Overheating NICs in SuperMicro on FreeBSD
-
OMG, they got on the IPMI and internal sensors peg the system at over 115C!! Holy crap. Never seen a server get that hot and come back from it. Amazing that those disks still spin. They've got the vendor on the phone right now getting them to look into it.
-
Holy cats!
-
@scottalanmiller said in Overheating NICs in SuperMicro on FreeBSD:
OMG, they got on the IPMI and internal sensors peg the system at over 115C!! Holy crap. Never seen a server get that hot and come back from it. Amazing that those disks still spin. They've got the vendor on the phone right now getting them to look into it.
They are pushing the limit on the smoke valve... jeeze.
-
Onboard NICs? Strange
-
It could just be a problem with reporting, and not actually be that hot. I hope. Cuz 115 is melty time.
-
@momurda said in Overheating NICs in SuperMicro on FreeBSD:
It could just be a problem with reporting, and not actually be that hot. I hope. Cuz 115 is melty time.
Most ICs should survive this. AMD had a range of GPUs reaching 95° - during regular use with no OC involved. But 115°C is a lot.
Broken sensors / reporting could be a reason, good point. @scottalanmiller: Got an infrared camera?
-
@thwr said in Overheating NICs in SuperMicro on FreeBSD:
Onboard NICs? Strange
Yup, on board 10GigE. Getting more and more common these days.
-
@momurda said in Overheating NICs in SuperMicro on FreeBSD:
It could just be a problem with reporting, and not actually be that hot. I hope. Cuz 115 is melty time.
Close but not quite. And we have several reasons to believe that it is really that hot. But false reporting is still a possibility.
-
@thwr said in Overheating NICs in SuperMicro on FreeBSD:
@momurda said in Overheating NICs in SuperMicro on FreeBSD:
It could just be a problem with reporting, and not actually be that hot. I hope. Cuz 115 is melty time.
Most ICs should survive this. AMD had a range of GPUs reaching 95° - during regular use with no OC involved. But 115°C is a lot.
Broken sensors / reporting could be a reason, good point. @scottalanmiller: Got an infrared camera?
It's not holding that temp, only spiking to it once a day or less.
-
@scottalanmiller said in Overheating NICs in SuperMicro on FreeBSD:
@thwr said in Overheating NICs in SuperMicro on FreeBSD:
@momurda said in Overheating NICs in SuperMicro on FreeBSD:
It could just be a problem with reporting, and not actually be that hot. I hope. Cuz 115 is melty time.
Most ICs should survive this. AMD had a range of GPUs reaching 95° - during regular use with no OC involved. But 115°C is a lot.
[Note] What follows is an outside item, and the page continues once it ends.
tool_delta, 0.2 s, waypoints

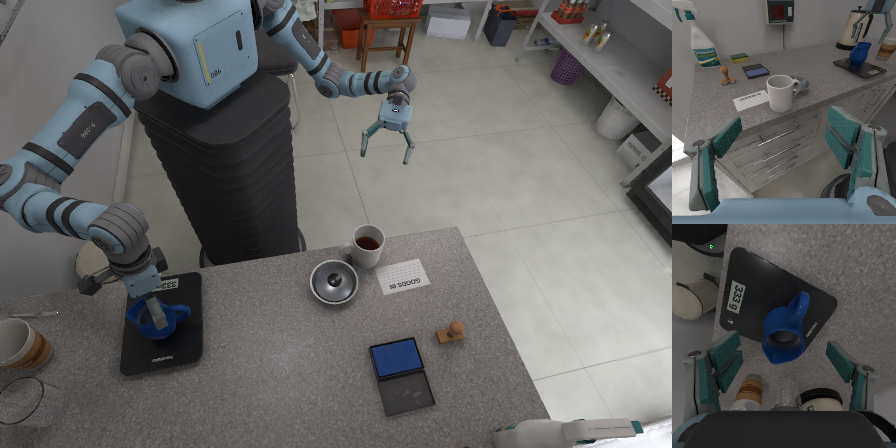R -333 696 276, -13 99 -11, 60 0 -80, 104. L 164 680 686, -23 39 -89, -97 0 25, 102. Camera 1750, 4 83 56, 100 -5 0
Broken sensors / reporting could be a reason, good point. @scottalanmiller: Got an infrared camera?
It's not holding that temp, only spiking to it once a day or less.
Any correlation between network traffic and the temperature spikes? Does it happen at the same time every day, etc, etc?
-
@scottalanmiller said in Overheating NICs in SuperMicro on FreeBSD:
@thwr said in Overheating NICs in SuperMicro on FreeBSD:
@momurda said in Overheating NICs in SuperMicro on FreeBSD:
It could just be a problem with reporting, and not actually be that hot. I hope. Cuz 115 is melty time.
Most ICs should survive this. AMD had a range of GPUs reaching 95° - during regular use with no OC involved. But 115°C is a lot.
Broken sensors / reporting could be a reason, good point. @scottalanmiller: Got an infrared camera?
It's not holding that temp, only spiking to it once a day or less.
Just talked to a friend who is much more into soldering etc than me. He said that 150°C is a temperature to look at, because the so-called https://en.wikipedia.org/wiki/Glass_transition might come into effect. As for the IC itself, there's a "https://en.wikipedia.org/wiki/Junction_temperature" to keep an eye on. Both are related more or less.
-
@dafyre said in Overheating NICs in SuperMicro on FreeBSD:
@scottalanmiller said in Overheating NICs in SuperMicro on FreeBSD:
@thwr said in Overheating NICs in SuperMicro on FreeBSD:
@momurda said in Overheating NICs in SuperMicro on FreeBSD:
It could just be a problem with reporting, and not actually be that hot. I hope. Cuz 115 is melty time.
Most ICs should survive this. AMD had a range of GPUs reaching 95° - during regular use with no OC involved. But 115°C is a lot.
Broken sensors / reporting could be a reason, good point. @scottalanmiller: Got an infrared camera?
It's not holding that temp, only spiking to it once a day or less.
Any correlation between network traffic and the temperature spikes? Does it happen at the same time every day, etc, etc?
Yes, appears to be loosely related.
-
Getting the entire motherboard replaced straight away.
-
Breaking the LAG to potentially reduce flips and load on the NICs. @Mike-Davis
-
It was amazing that Scott found it so fast. I was on the Windows side of things. Inside Windows they were using the iSCSI initiator to connect to the FreeNAS. All the sudden Windows would just log a ton of iSCSI events and go down.
I looked up the events and most people resolved them by putting the iSCSI traffic on a separate NIC. This happened two days in a row at about the same time each day. I was looking at snapshot, backup, etc times when Scott found it in the FreeNAS logs.